Integrate Using u-Substitution integral of 4(6x+1)^5 with respect to x
The question asks for the application of the integration technique known as u-substitution to solve the integral of an algebraic expression. Specifically, you are to integrate the function 4(6x+1)^5 with respect to x, where 4 is a constant multiplier and (6x+1)^5 represents a composite function raised to the fifth power. U-substitution involves identifying a part of the integrand (the function being integrated) that can be substituted with a new variable (commonly denoted as 'u') which simplifies the integral, followed by finding the derivative of this substitution (du) to replace the dx term. After the substitution, the integral is easier to evaluate, and once this is done, the variable u is replaced back with the original expression in terms of x to complete the integration process.
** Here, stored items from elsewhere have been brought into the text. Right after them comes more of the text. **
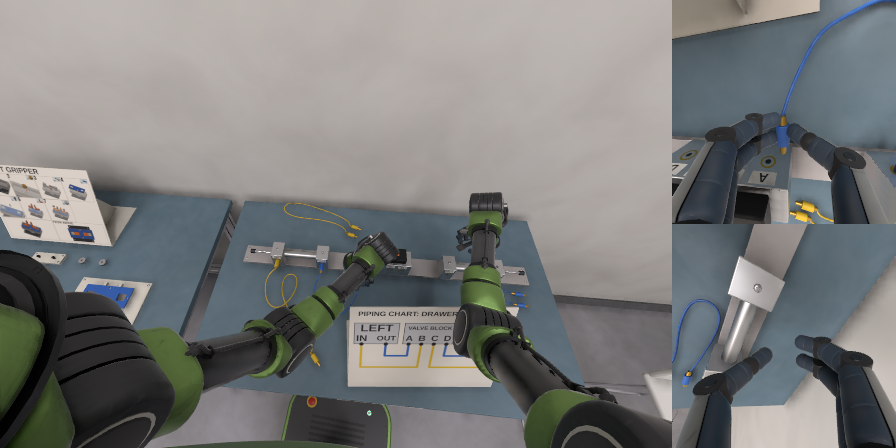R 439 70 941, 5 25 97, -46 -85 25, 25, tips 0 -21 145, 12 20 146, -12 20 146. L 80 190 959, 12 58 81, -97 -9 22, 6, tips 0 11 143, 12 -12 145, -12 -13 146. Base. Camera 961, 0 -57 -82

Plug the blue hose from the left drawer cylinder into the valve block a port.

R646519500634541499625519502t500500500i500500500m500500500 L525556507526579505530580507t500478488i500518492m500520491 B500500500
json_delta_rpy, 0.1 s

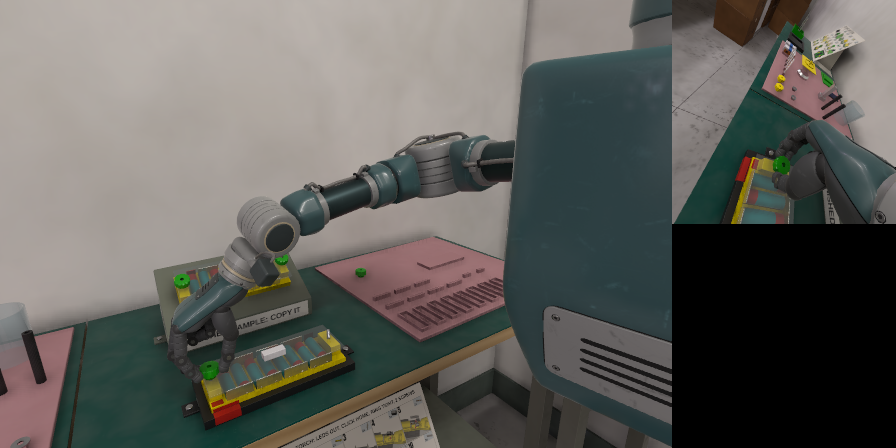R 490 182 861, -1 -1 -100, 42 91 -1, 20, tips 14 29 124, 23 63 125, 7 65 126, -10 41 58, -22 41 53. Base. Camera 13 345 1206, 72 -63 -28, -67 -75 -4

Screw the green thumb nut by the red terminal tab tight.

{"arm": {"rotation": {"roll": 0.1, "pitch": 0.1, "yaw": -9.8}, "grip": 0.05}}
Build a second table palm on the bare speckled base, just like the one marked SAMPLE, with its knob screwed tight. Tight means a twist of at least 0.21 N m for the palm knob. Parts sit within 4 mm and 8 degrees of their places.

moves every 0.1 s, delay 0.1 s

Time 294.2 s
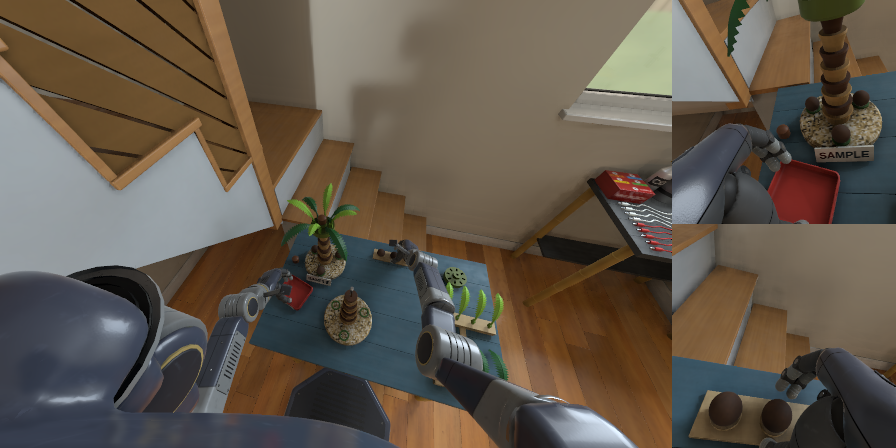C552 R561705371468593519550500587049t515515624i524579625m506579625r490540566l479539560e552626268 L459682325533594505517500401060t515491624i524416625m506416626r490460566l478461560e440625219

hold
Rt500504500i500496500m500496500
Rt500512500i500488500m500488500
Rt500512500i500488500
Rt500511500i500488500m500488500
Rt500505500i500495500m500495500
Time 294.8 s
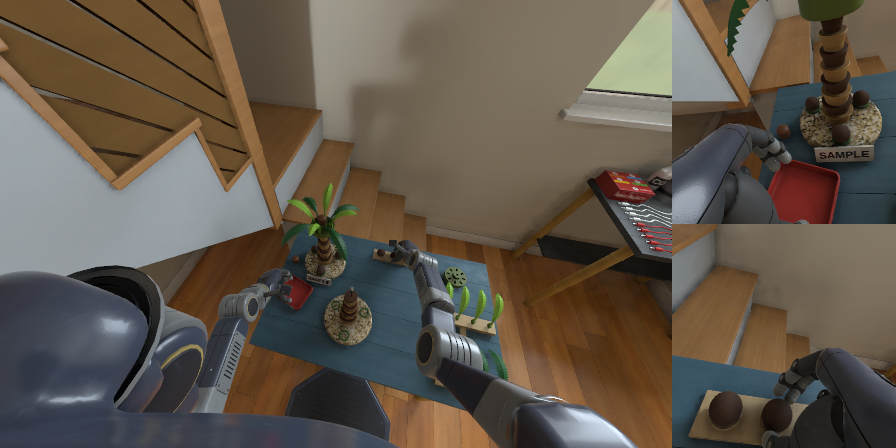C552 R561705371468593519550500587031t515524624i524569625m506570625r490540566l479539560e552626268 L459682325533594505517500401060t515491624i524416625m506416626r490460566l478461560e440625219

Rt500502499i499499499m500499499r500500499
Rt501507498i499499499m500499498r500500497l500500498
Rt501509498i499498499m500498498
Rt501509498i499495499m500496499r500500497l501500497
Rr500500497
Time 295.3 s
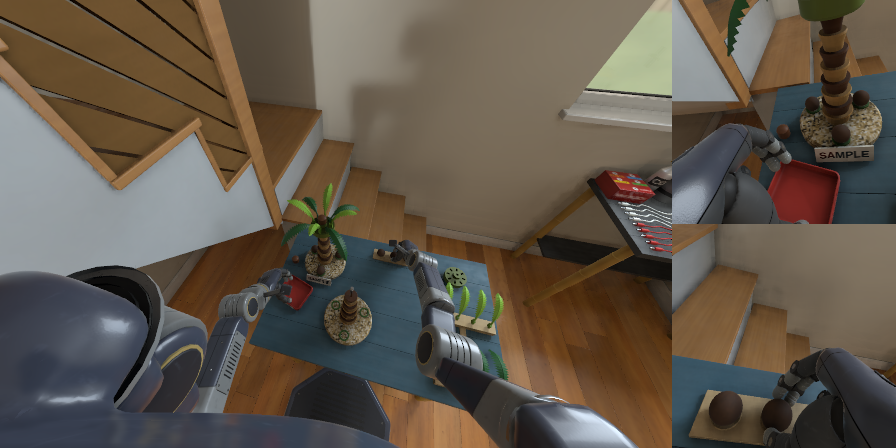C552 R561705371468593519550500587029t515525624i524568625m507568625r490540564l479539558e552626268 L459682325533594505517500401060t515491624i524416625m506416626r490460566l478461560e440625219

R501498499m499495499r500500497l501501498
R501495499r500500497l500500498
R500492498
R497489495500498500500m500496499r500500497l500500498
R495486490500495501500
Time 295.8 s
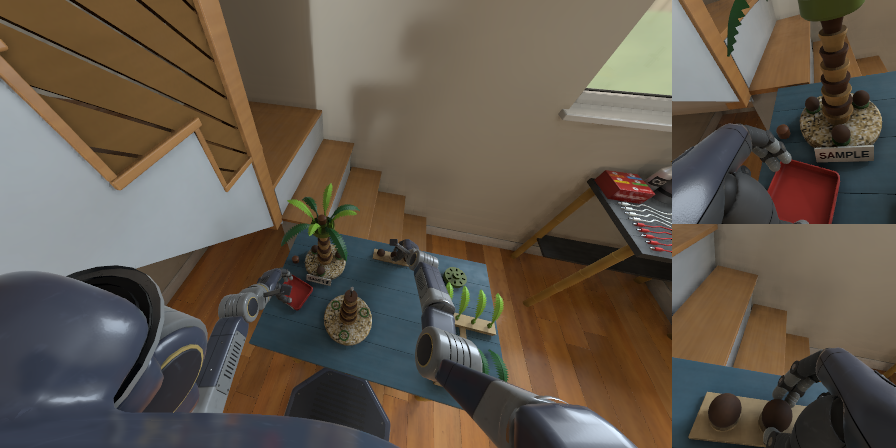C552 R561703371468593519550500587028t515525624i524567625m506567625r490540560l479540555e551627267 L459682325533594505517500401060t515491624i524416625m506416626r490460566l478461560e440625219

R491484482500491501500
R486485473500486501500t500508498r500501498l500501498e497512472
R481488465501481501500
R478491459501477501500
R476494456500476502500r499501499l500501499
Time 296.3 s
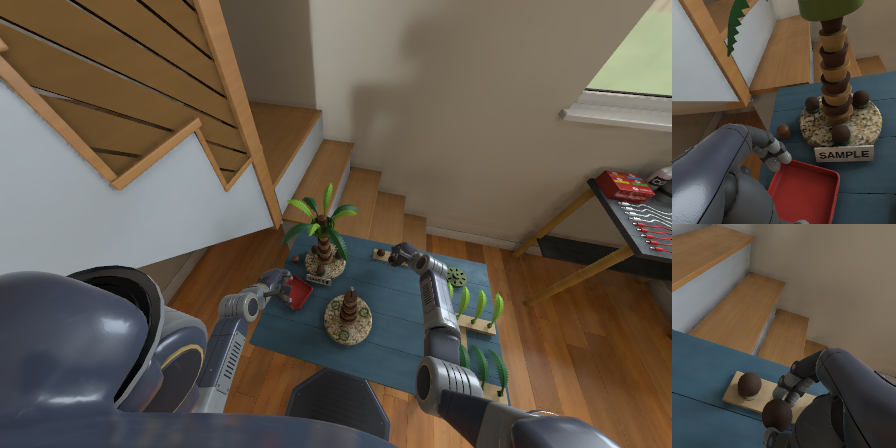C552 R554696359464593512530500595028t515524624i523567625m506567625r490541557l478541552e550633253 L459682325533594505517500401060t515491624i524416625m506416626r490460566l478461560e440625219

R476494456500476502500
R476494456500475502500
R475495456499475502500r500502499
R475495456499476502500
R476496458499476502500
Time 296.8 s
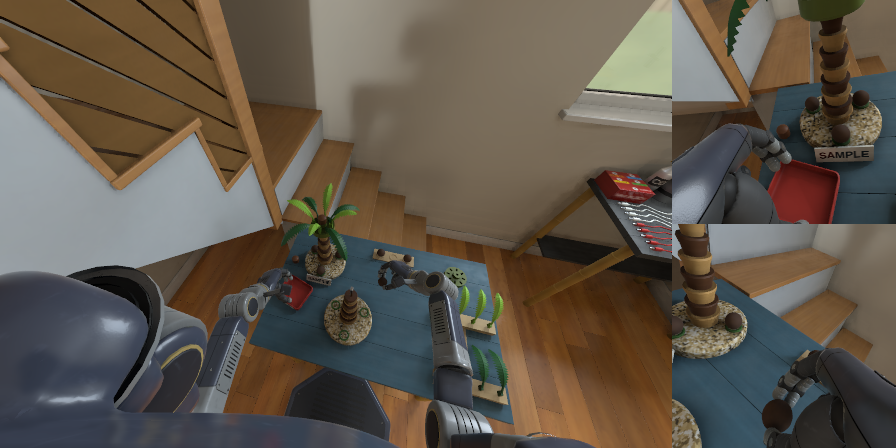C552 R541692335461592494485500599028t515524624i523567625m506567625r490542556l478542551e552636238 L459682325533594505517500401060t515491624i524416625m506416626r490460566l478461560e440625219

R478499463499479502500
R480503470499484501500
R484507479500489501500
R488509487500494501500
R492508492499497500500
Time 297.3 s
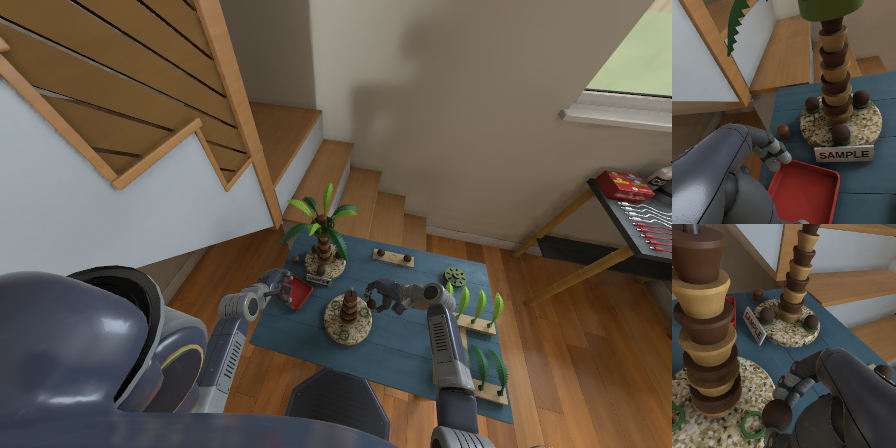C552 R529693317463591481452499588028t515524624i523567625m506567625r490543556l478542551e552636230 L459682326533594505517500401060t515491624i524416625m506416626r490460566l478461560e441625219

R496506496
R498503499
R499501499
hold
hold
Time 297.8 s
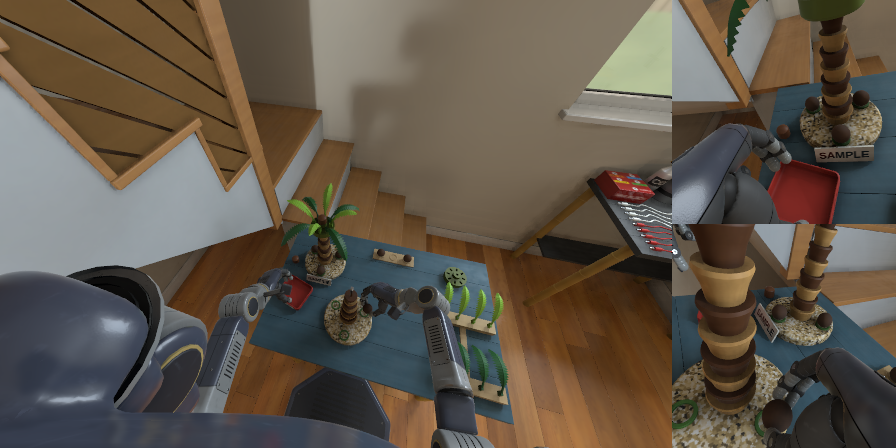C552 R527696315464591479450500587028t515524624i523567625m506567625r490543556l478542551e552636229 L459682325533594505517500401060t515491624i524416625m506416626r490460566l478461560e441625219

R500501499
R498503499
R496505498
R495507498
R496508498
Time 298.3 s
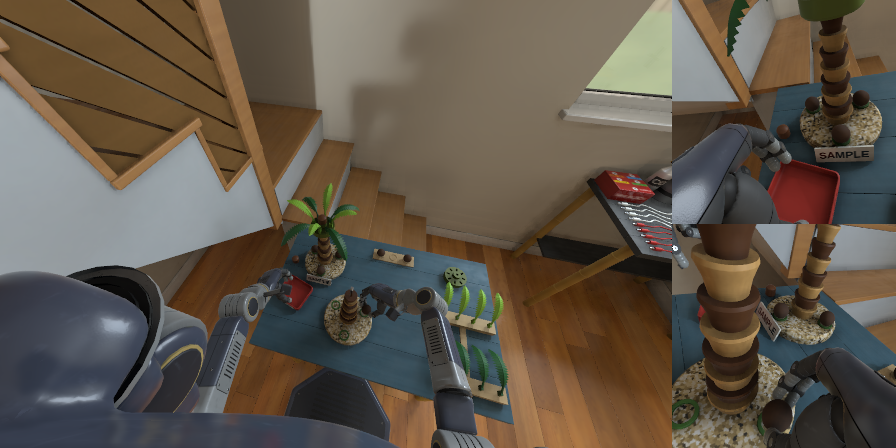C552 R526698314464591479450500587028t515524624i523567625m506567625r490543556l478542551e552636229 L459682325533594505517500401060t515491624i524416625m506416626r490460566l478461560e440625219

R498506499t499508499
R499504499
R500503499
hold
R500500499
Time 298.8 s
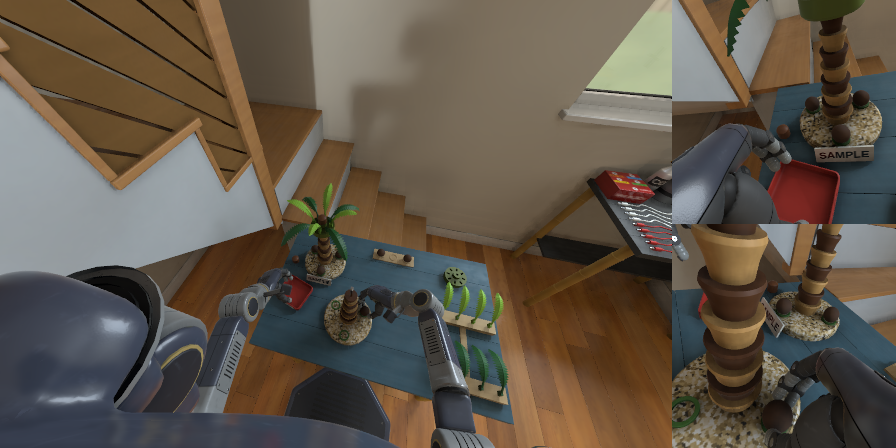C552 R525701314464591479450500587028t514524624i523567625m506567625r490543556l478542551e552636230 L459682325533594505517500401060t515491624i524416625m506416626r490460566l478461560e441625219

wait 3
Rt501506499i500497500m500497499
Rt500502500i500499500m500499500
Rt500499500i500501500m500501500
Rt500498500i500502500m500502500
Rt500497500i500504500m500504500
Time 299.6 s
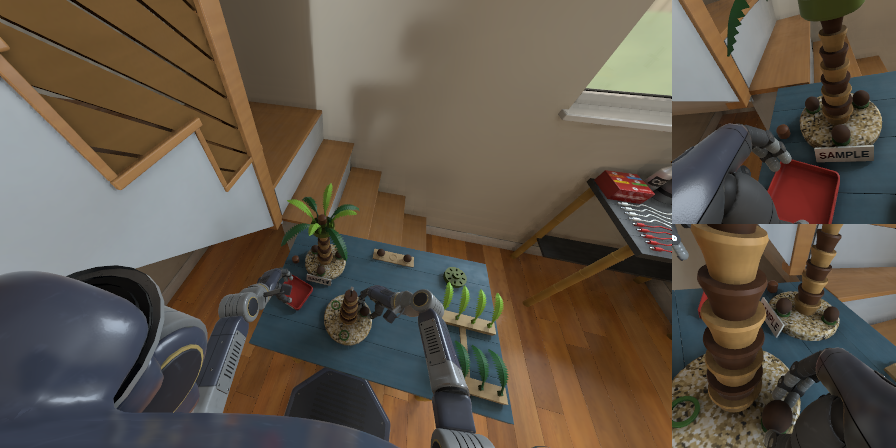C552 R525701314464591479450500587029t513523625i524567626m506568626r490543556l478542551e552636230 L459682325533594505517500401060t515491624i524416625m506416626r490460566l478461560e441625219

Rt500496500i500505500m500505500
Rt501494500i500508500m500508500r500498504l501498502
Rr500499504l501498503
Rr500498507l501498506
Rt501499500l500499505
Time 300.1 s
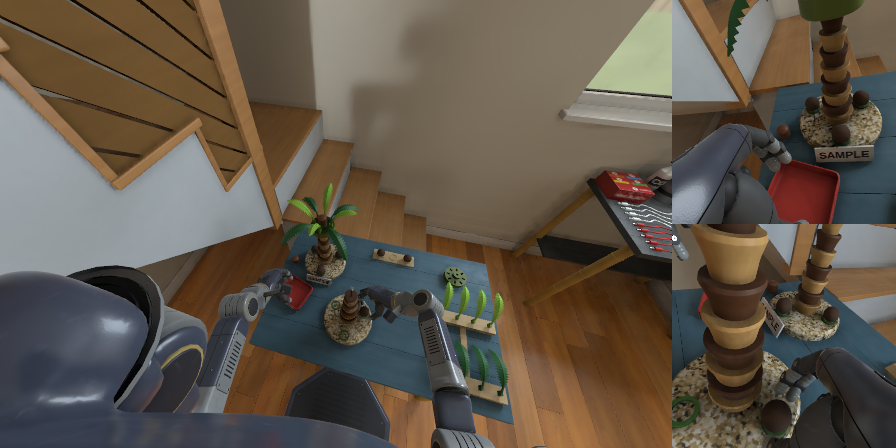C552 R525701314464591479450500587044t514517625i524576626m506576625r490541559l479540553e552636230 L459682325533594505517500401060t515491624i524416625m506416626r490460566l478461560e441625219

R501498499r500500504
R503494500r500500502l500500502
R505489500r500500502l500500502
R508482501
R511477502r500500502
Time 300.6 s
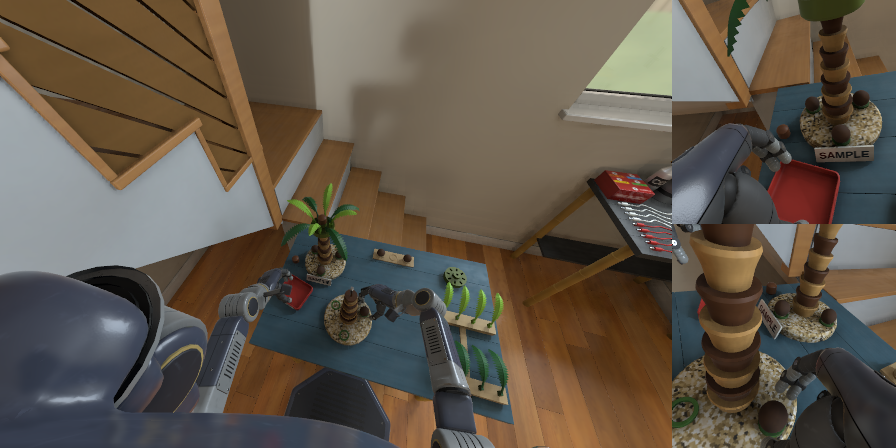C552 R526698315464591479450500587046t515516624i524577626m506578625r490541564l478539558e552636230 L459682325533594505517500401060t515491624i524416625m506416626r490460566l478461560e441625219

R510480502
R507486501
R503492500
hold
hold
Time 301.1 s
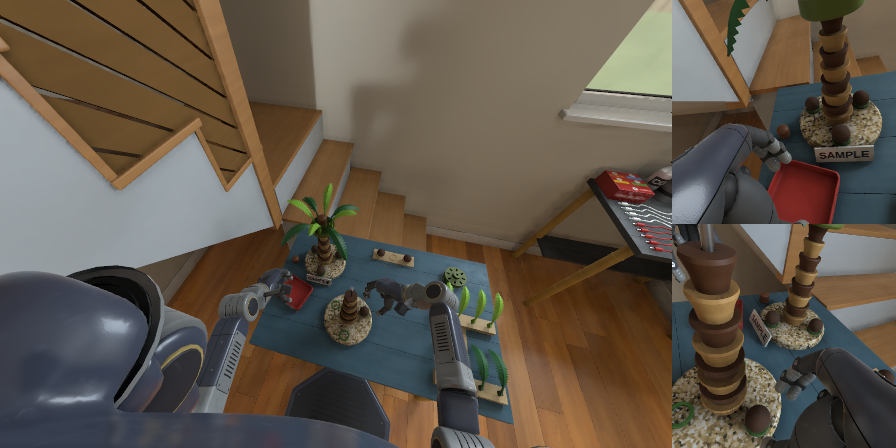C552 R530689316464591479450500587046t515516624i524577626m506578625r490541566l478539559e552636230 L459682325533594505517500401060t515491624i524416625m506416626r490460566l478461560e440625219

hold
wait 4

$\int 4 \left(\left(\right. 6 x + 1 \left.\right)\right)^{5} d x$
Answer
Solution:
Step:1
Choose $u = 6x + 1$. Then differentiate to find $du$ in terms of $dx$.
Step:1.1
Set $u = 6x + 1$ and calculate $\frac{du}{dx}$.
Step:1.1.1
Differentiate $6x + 1$ to find $\frac{d}{dx}(6x + 1)$.
Step:1.1.2
Apply the Sum Rule to differentiate $6x + 1$ as $\frac{d}{dx}(6x) + \frac{d}{dx}(1)$.
Step:1.1.3
Compute $\frac{d}{dx}(6x)$.
Step:1.1.3.1
Since $6$ is a constant, use the constant multiple rule to find $6\frac{d}{dx}(x)$.
Step:1.1.3.2
Apply the Power Rule, which states $\frac{d}{dx}(x^n) = nx^{n-1}$ where $n = 1$, to get $6 \cdot 1$.
Step:1.1.3.3
Multiply $6$ by $1$ to obtain $6$.
Step:1.1.4
Use the Constant Rule for differentiation.
Step:1.1.4.1
The derivative of a constant, $1$, with respect to $x$ is $0$.
Step:1.1.4.2
Combine $6$ and $0$ to get $6$.
Step:1.2
Express the integral in terms of $u$ and $du$ as $\int 4u^5 \frac{1}{6} du$.
Step:2
Simplify the integral.
Step:2.1
Combine the constants $\frac{1}{6}$ and $4$.
Step:2.2
Integrate $\frac{4u^5}{6} du$.
Step:2.3
Reduce the fraction by canceling common factors.
Step:2.3.1
Factor out $2$ from $4u^5$.
Step:2.3.2
Remove common factors.
Step:2.3.2.1
Factor $2$ out of $6$.
Step:2.3.2.2
Cancel the $2$'s.
Step:2.3.2.3
Rewrite the integral as $\int \frac{2u^5}{3} du$.
Step:3
Extract the constant $\frac{2}{3}$ from the integral.
Step:4
Apply the Power Rule to integrate $u^5$ with respect to $u$ and get $\frac{1}{6}u^6$.
Step:5
Simplify the expression.
Step:5.1
Expand $\frac{2}{3}(\frac{1}{6}u^6 + C)$.
Step:5.2
Combine the constants to get $\frac{1}{9}u^6 + C$.
Step:6
Substitute $u$ back in terms of $x$ to obtain $\frac{1}{9}(6x + 1)^6 + C$.
Knowledge Notes:
u-Substitution: A technique used in integration to simplify the integral by substituting a part of the integrand with a new variable $u$. This often simplifies the integral into a more recognizable form.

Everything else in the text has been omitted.